No era todavía un país, por más que se esforzaba en serlo. Era un paraje remoto de geografía montaraz donde una aristocracia indolente gobernaba de la mano de generales y obispos a un pueblo embrutecido por la ignorancia y la superstición. La conciencia de soberanía estaba limitada a unos pocos. Los símbolos de la República se ornaban con mensajes sagrados. En su enseña aún tremolaban, insertos, los listones rojo y gualda de la bandera española. El himno nacional no existía. Y a falta de otro recurso para expresar su patriotismo, una minoría inconforme cantaba La Marsellesa, en tanto una mayoría devota salmodiaba con fervor la Salve.

El quietismo tutelaba aquel postergado territorio de soledades oceánicas y de ignorancias recíprocas donde el tiempo, como dimensión de la vida, carecía de entidad. Todo era allí parsimonia y espera. Sus escasos y dispersos habitantes sobrevivían en estado natural y tan apartados unos de otros que apenas se conocían entre sí. El territorio carecía de ferrocarriles, telégrafo, industrias y agua entubada. Las noticias se difundían con palomas y caballos. El correo del exterior llegaba una vez al mes. Y las diligencias se movían por imposibles caminos a razón de diez kilómetros por hora. La libertad era nula. El orden, precario. La justicia, parva y pobre. Y los jueces tan escasos que las personas no temían a las leyes, sino al castigo corporal de los caciques y a las truculentas admoniciones de los clérigos. De ahí que las agresiones y afrentas se resolvieran a menudo en duelos ilegales o tomándose cada uno la justicia por su mano.

En el corazón de aquel territorio se asentaba un valle, llamado de la Ermita, y en un extremo del mismo, una pequeña ciudad. Monástica y provinciana, vivía casi exclusivamente del comercio, la cochinilla y unas pocas actividades artesanales.

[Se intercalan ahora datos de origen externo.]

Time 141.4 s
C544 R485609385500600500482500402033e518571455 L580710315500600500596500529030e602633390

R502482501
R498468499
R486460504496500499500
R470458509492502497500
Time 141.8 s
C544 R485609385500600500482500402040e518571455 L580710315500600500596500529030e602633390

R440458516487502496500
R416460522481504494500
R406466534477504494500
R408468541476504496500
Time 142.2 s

Quienes la visitaban decían de ella que era triste, desaseada y hostil. Muy pocos hablaban idiomas, a los extranjeros se les tenía por herejes y las posadas carecían de confort. Sus casas, sobrias y sin estatura, se alzaban por lo común en torno a un patio al cual daba sombra un sauce, un encino o un frutal. En algunas calles crecían naranjos cuyas fragancias ahogaban los hedores más hirientes. Otras no tenían más adorno que la alfombra de lechuguilla que emergía de los desagües a ras de tierra.

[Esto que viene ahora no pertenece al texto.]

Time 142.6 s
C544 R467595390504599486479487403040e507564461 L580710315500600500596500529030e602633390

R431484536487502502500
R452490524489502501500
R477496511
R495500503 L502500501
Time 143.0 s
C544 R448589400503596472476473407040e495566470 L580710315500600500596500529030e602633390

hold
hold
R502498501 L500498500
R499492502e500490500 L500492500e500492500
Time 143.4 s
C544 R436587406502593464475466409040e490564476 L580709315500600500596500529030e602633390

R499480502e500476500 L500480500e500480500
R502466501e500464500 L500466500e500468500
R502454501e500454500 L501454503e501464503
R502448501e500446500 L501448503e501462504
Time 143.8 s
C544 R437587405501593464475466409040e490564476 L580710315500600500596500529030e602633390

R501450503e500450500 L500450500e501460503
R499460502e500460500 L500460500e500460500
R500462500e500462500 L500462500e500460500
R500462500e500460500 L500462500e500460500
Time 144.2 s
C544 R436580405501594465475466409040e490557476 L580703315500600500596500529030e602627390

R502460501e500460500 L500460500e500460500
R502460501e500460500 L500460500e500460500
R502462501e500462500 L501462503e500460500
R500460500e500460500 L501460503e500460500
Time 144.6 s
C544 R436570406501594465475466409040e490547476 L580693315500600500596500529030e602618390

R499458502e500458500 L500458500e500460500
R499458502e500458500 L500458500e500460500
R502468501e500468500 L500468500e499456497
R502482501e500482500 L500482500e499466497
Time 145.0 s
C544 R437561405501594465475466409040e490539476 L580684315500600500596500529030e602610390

Mas con todo y sus áreas despobladas, sus semovientes sin custodia, sus charcas, sus inmundicias y sus tapias encaladas que le daban en algunas partes un aire de cementerio, la ciudad tenía veinticinco fuentes públicas, una plaza de toros, veintidós iglesias, monasterios y conventos cuyas dimensiones abrumaban la modestia de las casas, un teatro que evocaba el Partenón (según la minoría irreverente) o el templo de la Madeleine (según la mayoría devota), y una gaceta semanal que difundía noticias tales como el anuncio de algún jubileo, el extravío de un reloj de bolsillo o el número premiado de la lotería de La Habana.